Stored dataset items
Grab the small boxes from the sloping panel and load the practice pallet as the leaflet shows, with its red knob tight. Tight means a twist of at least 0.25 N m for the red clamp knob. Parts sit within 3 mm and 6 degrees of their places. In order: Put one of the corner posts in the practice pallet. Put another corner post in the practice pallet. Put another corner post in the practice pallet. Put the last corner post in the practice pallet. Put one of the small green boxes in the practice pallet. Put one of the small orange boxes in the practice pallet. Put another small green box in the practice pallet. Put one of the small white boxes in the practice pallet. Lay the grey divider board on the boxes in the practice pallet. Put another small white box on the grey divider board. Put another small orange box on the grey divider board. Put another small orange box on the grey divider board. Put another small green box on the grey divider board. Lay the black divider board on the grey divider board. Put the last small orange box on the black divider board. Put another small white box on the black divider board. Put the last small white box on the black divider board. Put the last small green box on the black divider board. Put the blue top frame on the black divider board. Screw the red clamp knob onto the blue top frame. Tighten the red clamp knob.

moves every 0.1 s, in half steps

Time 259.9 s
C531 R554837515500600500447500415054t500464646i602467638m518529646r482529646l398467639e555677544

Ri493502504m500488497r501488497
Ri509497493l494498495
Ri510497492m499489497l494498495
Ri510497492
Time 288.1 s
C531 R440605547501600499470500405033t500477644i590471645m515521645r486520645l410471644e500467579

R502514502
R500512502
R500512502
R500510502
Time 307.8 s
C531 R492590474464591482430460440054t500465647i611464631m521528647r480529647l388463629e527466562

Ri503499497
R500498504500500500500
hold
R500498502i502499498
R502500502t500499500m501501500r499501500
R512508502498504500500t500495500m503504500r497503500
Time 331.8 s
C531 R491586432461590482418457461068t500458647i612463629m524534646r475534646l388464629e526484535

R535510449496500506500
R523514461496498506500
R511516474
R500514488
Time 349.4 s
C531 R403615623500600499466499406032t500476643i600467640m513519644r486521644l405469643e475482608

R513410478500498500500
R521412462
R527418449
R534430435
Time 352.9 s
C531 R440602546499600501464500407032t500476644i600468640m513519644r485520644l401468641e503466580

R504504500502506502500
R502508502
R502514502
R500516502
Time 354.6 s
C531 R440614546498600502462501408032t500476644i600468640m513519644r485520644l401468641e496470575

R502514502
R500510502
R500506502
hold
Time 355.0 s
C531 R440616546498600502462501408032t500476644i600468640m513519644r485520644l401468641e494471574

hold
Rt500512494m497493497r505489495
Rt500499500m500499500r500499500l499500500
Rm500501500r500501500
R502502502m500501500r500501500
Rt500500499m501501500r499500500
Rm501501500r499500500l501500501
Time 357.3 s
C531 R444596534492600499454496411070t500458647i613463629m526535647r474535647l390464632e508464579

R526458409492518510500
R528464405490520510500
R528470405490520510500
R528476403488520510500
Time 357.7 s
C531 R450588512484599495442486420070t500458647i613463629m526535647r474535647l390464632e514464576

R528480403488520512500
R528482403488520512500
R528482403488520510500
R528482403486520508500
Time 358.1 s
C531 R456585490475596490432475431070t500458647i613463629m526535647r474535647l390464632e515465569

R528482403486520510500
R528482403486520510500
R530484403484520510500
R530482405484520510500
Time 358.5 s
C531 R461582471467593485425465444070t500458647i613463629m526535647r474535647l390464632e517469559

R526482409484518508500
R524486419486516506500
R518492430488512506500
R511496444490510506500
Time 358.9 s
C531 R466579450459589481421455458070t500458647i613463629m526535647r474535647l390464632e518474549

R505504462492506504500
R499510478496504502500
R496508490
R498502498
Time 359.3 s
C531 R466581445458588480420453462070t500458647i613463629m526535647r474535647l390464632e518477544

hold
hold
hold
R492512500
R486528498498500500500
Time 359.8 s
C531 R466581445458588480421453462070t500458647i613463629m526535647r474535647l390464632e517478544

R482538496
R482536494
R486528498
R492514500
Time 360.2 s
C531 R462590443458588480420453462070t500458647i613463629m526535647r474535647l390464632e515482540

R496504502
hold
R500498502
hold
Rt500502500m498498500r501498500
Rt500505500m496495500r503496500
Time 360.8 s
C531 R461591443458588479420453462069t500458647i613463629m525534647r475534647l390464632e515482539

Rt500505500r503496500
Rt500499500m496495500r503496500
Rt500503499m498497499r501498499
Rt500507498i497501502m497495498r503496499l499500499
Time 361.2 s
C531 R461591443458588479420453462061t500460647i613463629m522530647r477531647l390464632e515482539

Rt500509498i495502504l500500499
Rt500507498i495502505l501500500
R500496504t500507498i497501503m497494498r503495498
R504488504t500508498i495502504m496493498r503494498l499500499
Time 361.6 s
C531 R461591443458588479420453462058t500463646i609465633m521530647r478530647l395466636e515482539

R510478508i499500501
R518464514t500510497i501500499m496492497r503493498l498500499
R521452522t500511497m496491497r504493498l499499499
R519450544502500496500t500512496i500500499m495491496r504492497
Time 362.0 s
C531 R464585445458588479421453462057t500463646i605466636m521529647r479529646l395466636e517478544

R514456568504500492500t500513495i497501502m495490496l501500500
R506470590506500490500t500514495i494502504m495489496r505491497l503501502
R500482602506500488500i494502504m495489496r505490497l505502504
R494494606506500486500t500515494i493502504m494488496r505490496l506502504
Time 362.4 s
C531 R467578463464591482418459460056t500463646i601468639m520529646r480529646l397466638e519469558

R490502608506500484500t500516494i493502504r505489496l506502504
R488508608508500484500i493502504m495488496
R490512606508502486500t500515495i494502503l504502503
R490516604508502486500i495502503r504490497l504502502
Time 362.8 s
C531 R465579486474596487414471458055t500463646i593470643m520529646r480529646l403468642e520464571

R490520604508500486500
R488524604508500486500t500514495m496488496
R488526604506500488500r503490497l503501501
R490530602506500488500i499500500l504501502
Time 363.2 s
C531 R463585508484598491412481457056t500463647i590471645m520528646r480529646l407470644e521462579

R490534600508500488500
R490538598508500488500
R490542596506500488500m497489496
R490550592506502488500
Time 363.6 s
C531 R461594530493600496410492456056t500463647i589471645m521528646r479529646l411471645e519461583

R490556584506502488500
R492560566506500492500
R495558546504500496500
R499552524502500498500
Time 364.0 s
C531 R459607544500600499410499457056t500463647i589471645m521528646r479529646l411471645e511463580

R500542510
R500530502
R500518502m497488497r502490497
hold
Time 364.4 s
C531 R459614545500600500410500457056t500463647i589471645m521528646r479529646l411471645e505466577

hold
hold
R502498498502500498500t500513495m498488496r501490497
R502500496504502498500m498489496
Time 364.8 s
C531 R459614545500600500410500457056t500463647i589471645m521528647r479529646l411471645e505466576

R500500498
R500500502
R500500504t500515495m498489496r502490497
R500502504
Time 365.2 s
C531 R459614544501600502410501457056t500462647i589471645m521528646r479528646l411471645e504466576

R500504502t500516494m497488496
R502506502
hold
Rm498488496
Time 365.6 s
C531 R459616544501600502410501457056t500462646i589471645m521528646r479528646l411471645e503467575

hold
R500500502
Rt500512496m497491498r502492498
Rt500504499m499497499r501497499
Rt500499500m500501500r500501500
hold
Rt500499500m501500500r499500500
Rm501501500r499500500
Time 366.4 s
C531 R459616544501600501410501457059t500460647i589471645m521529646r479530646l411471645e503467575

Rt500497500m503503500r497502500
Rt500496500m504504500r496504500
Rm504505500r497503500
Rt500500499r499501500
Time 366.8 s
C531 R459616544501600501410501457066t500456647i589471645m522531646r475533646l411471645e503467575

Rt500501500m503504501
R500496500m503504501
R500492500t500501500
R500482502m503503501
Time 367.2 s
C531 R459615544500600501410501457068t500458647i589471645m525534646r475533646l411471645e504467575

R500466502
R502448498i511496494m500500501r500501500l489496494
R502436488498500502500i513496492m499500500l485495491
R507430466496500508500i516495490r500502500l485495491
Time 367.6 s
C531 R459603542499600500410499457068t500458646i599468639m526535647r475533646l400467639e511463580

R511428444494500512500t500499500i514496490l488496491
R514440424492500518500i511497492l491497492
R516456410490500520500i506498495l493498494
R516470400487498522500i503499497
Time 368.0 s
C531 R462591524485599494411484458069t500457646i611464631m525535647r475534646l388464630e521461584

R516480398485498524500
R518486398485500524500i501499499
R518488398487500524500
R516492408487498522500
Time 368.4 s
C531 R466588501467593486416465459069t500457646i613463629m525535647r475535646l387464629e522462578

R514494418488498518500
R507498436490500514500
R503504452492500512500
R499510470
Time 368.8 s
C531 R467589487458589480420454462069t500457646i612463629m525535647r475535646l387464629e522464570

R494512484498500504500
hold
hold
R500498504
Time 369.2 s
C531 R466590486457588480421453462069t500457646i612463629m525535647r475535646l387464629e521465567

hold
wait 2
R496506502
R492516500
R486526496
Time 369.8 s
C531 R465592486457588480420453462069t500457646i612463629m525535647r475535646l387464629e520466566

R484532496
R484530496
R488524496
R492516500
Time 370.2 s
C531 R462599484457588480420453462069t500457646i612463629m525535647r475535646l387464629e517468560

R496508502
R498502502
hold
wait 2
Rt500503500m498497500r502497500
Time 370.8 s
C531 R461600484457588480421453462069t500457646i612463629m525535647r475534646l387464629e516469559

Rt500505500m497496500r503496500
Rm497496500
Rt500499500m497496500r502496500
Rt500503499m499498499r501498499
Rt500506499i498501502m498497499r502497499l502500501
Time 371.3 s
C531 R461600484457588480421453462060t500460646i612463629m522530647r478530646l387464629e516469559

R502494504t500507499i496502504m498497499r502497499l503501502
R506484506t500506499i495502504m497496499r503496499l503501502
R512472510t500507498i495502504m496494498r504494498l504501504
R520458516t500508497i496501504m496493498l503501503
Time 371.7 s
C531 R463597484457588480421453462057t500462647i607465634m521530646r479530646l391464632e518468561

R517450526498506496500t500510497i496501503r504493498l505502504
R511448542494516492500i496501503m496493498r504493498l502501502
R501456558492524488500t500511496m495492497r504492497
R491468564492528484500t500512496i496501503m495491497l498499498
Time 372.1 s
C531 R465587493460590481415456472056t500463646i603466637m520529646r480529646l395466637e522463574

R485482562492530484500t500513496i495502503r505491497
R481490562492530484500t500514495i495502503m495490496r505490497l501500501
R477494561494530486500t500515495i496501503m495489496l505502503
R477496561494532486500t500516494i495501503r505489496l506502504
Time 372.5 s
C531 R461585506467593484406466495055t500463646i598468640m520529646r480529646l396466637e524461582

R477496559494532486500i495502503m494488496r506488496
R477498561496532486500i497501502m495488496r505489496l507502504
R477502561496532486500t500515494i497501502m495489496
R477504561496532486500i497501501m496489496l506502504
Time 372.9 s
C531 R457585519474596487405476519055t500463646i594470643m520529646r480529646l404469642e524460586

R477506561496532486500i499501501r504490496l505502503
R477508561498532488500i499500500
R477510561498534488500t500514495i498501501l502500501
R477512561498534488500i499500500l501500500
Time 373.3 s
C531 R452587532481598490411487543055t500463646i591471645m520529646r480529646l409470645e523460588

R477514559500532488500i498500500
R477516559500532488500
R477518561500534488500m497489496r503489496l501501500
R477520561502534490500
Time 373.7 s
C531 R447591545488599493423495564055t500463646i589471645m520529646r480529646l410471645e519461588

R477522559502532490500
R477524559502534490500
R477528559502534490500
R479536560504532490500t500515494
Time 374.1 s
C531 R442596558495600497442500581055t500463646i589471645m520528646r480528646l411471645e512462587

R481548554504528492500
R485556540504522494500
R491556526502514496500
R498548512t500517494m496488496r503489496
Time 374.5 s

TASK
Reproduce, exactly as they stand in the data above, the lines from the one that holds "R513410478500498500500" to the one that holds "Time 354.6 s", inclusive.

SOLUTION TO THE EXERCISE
R513410478500498500500
R521412462
R527418449
R534430435
Time 352.9 s
C531 R440602546499600501464500407032t500476644i600468640m513519644r485520644l401468641e503466580

R504504500502506502500
R502508502
R502514502
R500516502
Time 354.6 s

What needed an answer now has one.